Worst of all I knew there was no intruder upstairs really and couldn’t understand why I felt so terrified. It took me a good half hour of tears and texts to my sister before I got my courage up to just face my fears and go upstairs.

Finally at hospital the results that you would really want to hear in my position were given to me. No lymph nodes were affected and the tumour was removed with completely clear margin of tissue around it meaning it had not spread any further. Yet I couldn’t enjoy the first bit of good news I’d had in weeks. The situation was that it was very unusual to have found breast cancer that was both aggressive in grade and still small without having spread. Bearing in mind that treatments are decided using statistics I was informed that there were probably only a handful of people with my particular set of circumstances around the world. So they would have to use statistics from a different age group to decide. Overall the benefit of chemotherapy was looking to be not high enough to warrant the risk. The choice would be mine.
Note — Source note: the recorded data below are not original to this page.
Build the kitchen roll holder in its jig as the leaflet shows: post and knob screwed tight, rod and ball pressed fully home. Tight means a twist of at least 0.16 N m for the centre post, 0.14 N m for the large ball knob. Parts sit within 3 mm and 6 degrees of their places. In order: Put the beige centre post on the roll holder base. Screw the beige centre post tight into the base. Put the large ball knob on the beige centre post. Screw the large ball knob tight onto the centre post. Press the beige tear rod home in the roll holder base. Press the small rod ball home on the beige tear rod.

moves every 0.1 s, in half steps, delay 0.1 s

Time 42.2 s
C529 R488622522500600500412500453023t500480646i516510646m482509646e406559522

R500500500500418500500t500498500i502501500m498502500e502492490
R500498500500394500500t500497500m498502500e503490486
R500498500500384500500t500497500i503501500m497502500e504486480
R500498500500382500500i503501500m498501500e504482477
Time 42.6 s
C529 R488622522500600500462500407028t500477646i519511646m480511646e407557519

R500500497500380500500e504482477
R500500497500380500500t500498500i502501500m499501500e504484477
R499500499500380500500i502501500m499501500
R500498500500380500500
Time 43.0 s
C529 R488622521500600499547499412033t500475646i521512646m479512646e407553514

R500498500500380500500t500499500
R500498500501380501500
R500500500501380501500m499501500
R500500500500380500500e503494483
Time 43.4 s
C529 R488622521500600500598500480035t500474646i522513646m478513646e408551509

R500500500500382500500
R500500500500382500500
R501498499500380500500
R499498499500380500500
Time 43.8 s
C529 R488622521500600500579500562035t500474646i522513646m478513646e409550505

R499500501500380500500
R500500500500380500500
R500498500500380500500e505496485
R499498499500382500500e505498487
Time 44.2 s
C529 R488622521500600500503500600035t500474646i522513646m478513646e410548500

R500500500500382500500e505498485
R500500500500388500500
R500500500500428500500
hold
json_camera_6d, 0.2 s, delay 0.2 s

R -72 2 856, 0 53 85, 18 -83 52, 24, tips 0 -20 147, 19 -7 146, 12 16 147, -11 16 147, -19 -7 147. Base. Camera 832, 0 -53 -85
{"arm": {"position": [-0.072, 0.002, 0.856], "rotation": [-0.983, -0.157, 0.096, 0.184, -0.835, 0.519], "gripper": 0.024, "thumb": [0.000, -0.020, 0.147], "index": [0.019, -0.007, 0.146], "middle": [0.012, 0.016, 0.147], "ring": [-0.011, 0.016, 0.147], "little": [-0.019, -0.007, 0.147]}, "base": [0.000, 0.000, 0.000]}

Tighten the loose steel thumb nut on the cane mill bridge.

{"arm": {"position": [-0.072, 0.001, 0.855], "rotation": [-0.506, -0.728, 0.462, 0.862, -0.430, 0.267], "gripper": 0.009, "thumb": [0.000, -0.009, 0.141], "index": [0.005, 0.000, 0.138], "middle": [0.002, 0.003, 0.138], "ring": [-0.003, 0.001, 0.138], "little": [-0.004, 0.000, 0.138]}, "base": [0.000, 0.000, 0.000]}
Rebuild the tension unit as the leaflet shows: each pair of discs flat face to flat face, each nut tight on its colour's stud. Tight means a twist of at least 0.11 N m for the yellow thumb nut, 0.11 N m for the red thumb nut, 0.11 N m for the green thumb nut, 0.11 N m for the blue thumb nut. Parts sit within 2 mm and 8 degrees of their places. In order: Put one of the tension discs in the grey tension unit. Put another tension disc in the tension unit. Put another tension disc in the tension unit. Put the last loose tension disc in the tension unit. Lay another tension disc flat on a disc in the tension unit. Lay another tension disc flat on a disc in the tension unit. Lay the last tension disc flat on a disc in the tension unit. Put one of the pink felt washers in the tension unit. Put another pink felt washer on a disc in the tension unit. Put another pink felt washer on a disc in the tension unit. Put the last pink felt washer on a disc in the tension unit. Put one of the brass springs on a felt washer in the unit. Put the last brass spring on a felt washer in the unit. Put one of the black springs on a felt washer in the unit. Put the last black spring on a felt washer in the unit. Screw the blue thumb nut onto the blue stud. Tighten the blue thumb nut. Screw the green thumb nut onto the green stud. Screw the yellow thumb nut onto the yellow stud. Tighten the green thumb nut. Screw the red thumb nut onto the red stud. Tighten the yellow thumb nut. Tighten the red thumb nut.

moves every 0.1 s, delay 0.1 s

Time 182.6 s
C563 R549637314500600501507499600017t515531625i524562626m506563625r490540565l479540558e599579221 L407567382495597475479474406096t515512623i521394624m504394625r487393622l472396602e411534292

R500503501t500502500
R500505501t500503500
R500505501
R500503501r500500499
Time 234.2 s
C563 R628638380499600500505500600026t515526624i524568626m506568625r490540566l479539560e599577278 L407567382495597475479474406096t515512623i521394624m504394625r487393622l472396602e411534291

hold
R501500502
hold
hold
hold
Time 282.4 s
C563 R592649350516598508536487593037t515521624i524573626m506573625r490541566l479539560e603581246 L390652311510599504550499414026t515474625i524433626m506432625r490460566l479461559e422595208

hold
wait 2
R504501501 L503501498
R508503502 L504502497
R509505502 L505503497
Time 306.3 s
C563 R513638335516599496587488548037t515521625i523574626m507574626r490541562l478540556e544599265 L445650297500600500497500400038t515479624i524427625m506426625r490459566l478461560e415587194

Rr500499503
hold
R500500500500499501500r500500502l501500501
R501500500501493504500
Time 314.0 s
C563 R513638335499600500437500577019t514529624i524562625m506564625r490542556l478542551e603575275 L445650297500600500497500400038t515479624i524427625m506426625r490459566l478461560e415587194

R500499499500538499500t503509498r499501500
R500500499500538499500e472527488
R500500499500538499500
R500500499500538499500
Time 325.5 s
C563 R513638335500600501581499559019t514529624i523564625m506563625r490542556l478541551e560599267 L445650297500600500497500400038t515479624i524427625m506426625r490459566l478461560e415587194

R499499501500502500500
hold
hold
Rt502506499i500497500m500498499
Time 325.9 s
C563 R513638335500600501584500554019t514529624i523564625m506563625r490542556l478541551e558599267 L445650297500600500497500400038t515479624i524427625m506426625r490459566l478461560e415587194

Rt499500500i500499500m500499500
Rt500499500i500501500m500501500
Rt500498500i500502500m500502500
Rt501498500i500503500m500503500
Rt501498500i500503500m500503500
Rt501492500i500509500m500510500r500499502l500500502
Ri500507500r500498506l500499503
Although I would be advised on what to choose at another appointment apparently.
Knowing that the choice would be mine did not make me feel better. I began to worry that I would constantly have this feeling of anxiety for life. Physically on high alert for nothing in particular fearing every symptom as a potential recurrence. I read up stories of women getting cancer again and again. Women with a lower grade than mine eventually getting their cancer back and it spreading to other organs. I would lie in bed literally in distress shivering and not knowing why. Overwhelmed with everything I faced ahead. 5 years of hormone therapy, constant tests to check the cancer won’t be coming back… for the rest of my life now. I worried that this feeling of trauma would never leave me.